In accordance with another aspect, a wireless device comprises one or more modules operable to perform any of the embodiments described herein.
This summary is not an extensive overview of all contemplated embodiments and is not intended to identify key or critical aspects or features of any or all embodiments or to delineate the scope of any or all embodiments. In that sense, other aspects and features will become apparent to those ordinarily skilled in the art upon review of the following description of specific embodiments in conjunction with the accompanying figures.
The accompanying drawing figures incorporated in and forming a part of this specification illustrate several aspects of the disclosure, and together with the description serves to explain the principles of the disclosure.
In the following description, numerous specific details are set forth. However, it is understood that embodiments may be practiced without these specific details. In other instances, well-known circuits, structures, and techniques have not been shown in detail in order not to obscure the understanding of the description. Those of ordinary skill in the art, with the included description, will be able to implement appropriate functionality without undue experimentation.

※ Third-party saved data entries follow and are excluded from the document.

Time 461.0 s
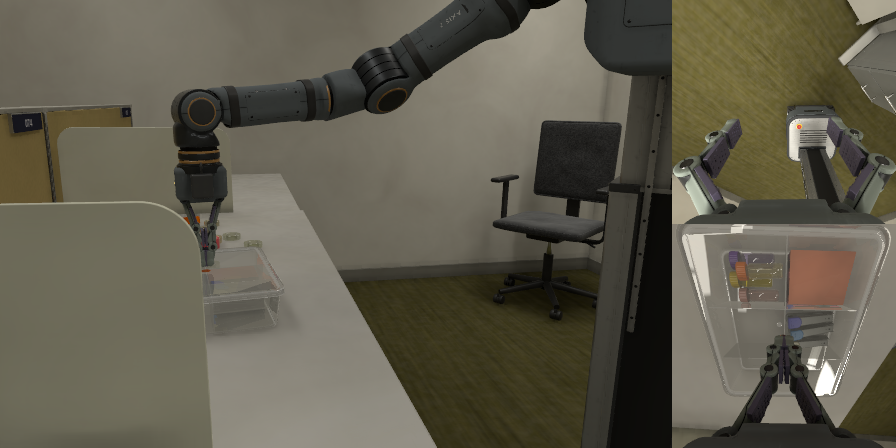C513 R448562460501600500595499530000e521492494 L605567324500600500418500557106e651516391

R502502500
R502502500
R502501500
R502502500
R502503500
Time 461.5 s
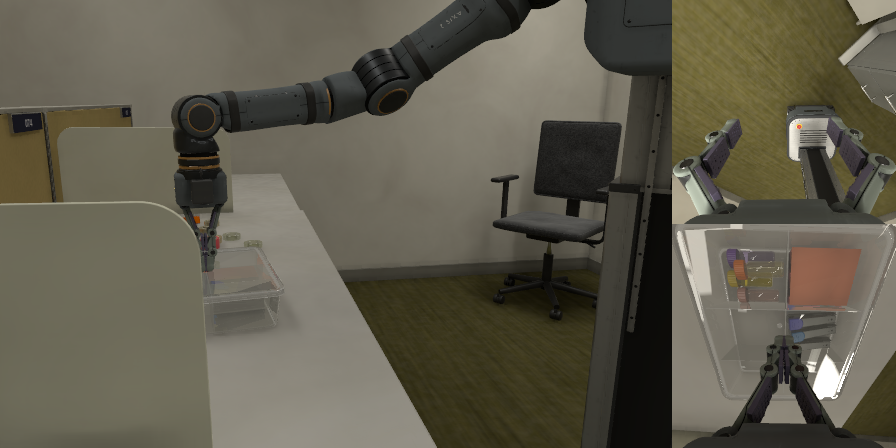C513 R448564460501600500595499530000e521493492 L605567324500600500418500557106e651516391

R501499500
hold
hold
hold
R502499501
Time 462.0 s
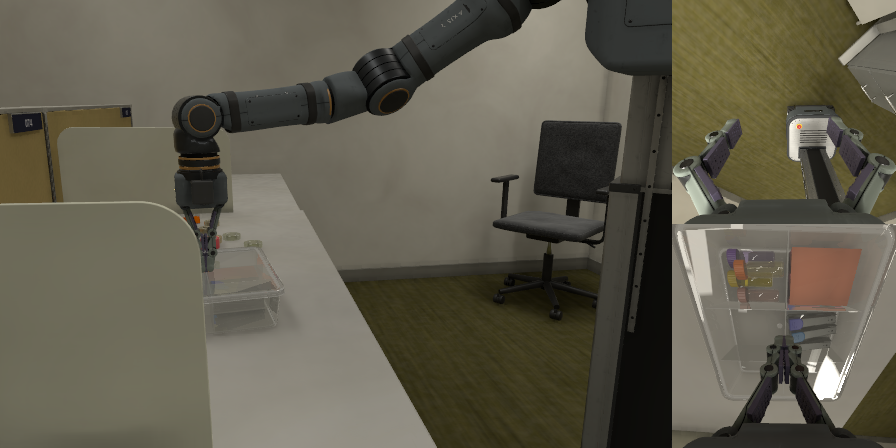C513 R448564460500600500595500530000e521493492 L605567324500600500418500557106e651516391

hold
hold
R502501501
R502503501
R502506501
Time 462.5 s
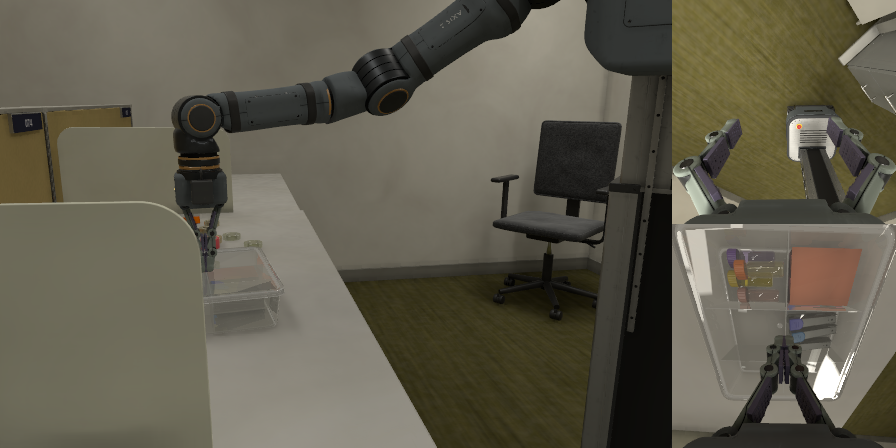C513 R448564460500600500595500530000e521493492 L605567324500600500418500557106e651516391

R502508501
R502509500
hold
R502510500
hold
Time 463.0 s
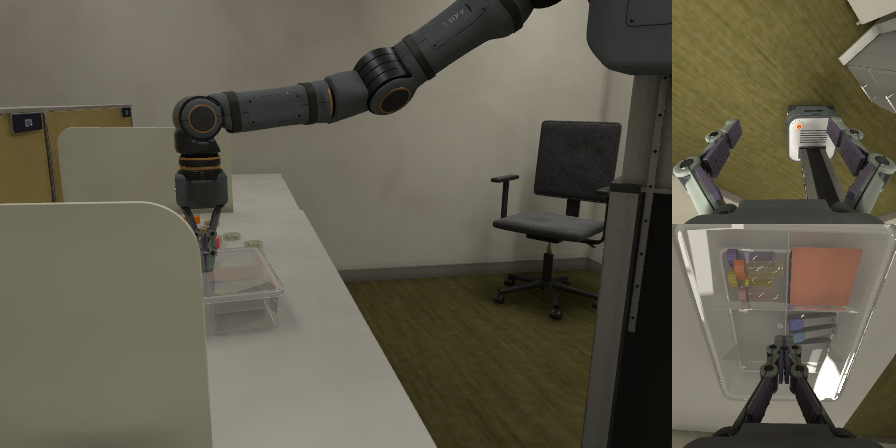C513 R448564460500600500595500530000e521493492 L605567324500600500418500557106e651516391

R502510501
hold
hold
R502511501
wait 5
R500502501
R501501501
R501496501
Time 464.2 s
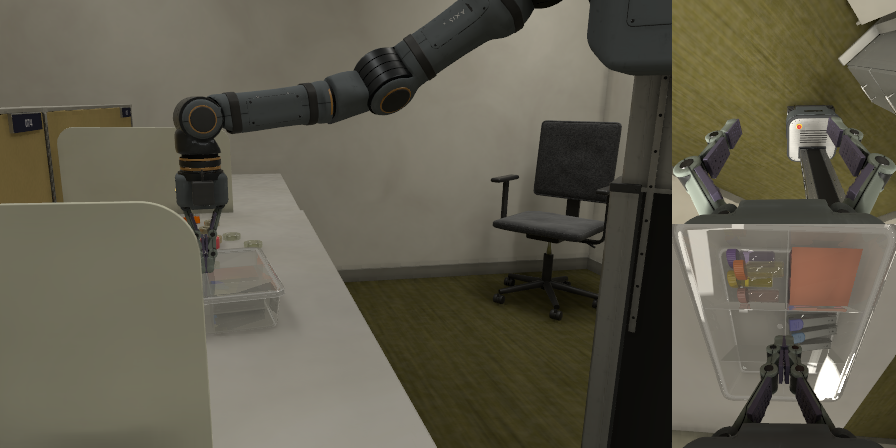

References in the specification to “one embodiment,” “an embodiment,” “an example embodiment,” etc., indicate that the embodiment described may include a particular feature, structure, or characteristic, but every embodiment may not necessarily include the particular feature, structure, or characteristic. Moreover, such phrases are not necessarily referring to the same embodiment. Further, when a particular feature, structure, or characteristic is described in connection with an embodiment, it is submitted that it is within the knowledge of one skilled in the art to implement such feature, structure, or characteristic in connection with other embodiments whether or not explicitly described.

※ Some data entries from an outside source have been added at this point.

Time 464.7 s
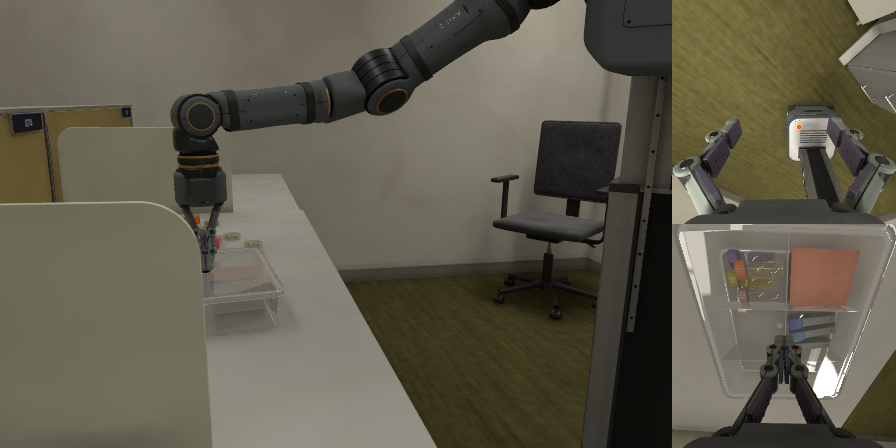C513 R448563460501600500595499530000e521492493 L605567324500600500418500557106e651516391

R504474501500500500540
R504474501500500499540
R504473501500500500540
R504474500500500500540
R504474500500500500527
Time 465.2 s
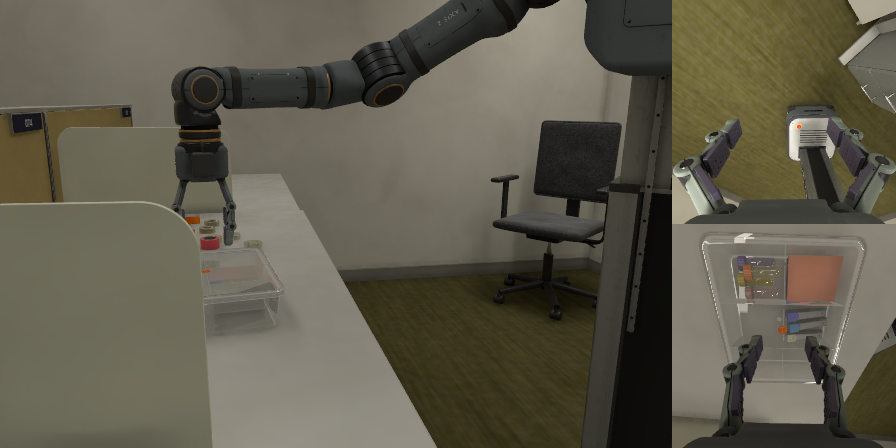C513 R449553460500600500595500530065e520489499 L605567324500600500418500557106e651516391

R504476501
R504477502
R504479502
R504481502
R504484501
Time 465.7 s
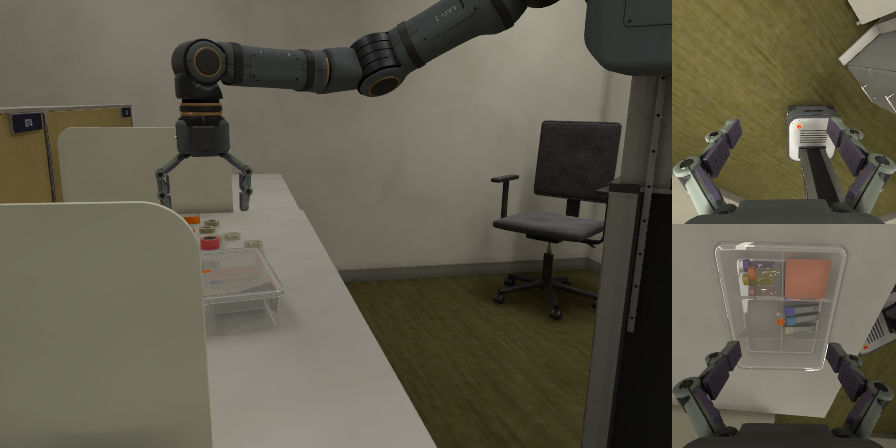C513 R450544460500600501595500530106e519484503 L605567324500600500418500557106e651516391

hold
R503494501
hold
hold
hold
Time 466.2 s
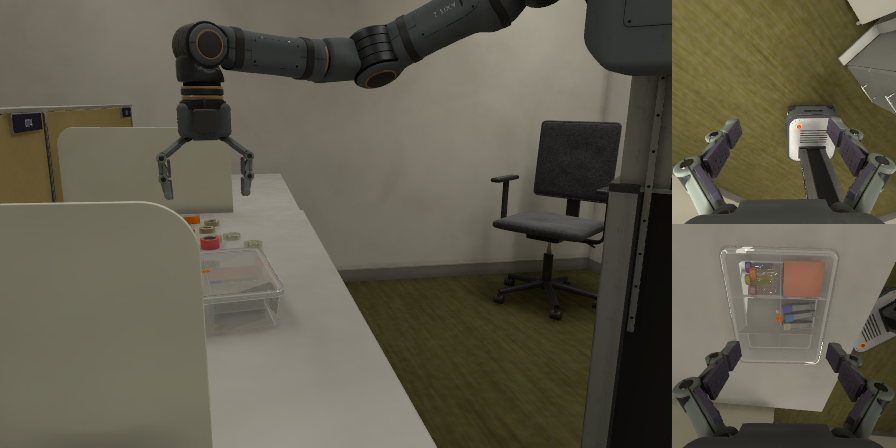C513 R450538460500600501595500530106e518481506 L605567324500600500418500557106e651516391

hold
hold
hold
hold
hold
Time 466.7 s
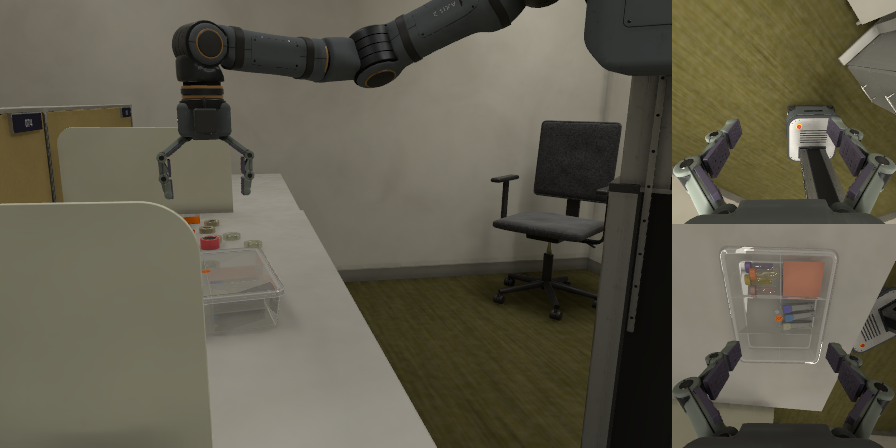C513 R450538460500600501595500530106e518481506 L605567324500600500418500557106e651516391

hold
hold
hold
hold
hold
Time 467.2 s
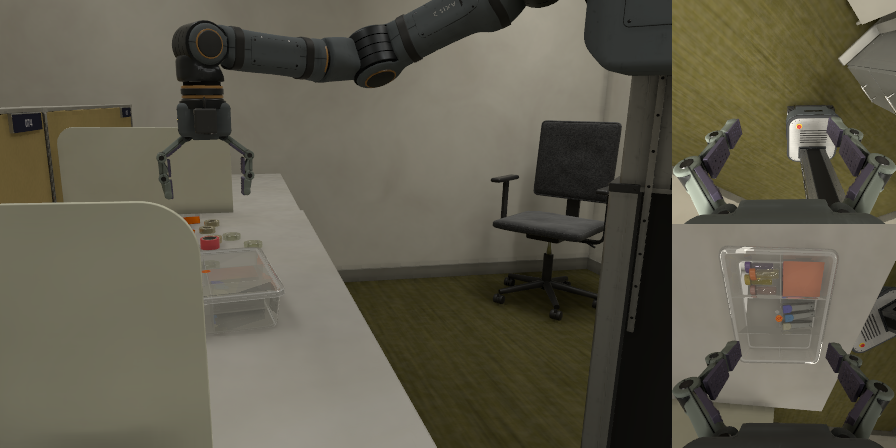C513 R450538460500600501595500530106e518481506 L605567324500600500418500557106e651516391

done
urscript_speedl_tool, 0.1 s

As used herein, the singular forms “a”, “an” and “the” are intended to include the plural forms as well, unless the context clearly indicates otherwise. It will be further understood that the terms “comprises,” “comprising,” “includes,” and/or “including” when used herein, specify the presence of stated features, integers, steps, operations, elements, and/or components, but do not preclude the presence or addition of one or more other features, integers, steps, operations, elements, components, and/or groups thereof.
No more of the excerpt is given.